Safe Harbor Statement

This press release contains forward-looking statements. Such forward-looking statements are subject to a number of risks, assumptions and uncertainties that could cause the Company's actual results to differ materially from those projected in such forward-looking statements. In particular, factors that could cause actual results to differ materially from those in forward-looking statements include: our inability to obtain additional financing on acceptable terms; risk that our products and services will not gain widespread market acceptance; inability to compete with others who provide comparable products; the failure of our technology; the infringement of our technology with proprietary rights of third parties; inability to respond to consumer demands; inability to replace significant customers; seasonal nature of our business.
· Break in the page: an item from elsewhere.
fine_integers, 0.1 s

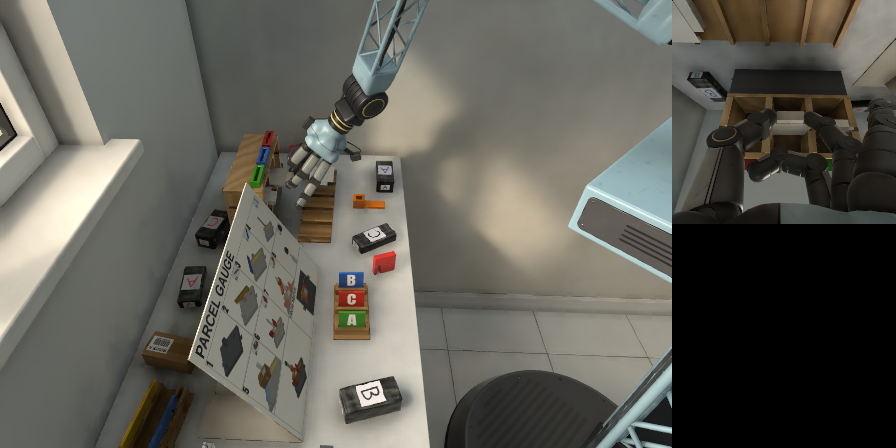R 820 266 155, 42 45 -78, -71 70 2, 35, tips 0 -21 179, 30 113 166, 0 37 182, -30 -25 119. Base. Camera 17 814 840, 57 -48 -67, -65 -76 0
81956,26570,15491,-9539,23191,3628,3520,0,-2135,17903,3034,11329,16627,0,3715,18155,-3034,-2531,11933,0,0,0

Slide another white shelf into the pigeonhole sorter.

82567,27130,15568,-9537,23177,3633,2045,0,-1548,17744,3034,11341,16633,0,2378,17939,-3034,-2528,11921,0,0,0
Forward-looking statements speak only as of the date made and are not guarantees of future performance. We undertake no obligation to publicly update or revise any forward-looking statements. When used in this document, the words "believe," "expect," "anticipate," "estimate," "project," "plan," "should," "intend," "may," "will," "would," "potential," and similar expressions may be used to identify forward-looking statements.

The OTC Markets or any other securities regulatory authority has not reviewed and does not accept responsibility for the adequacy or accuracy of this press release that has been prepared by management.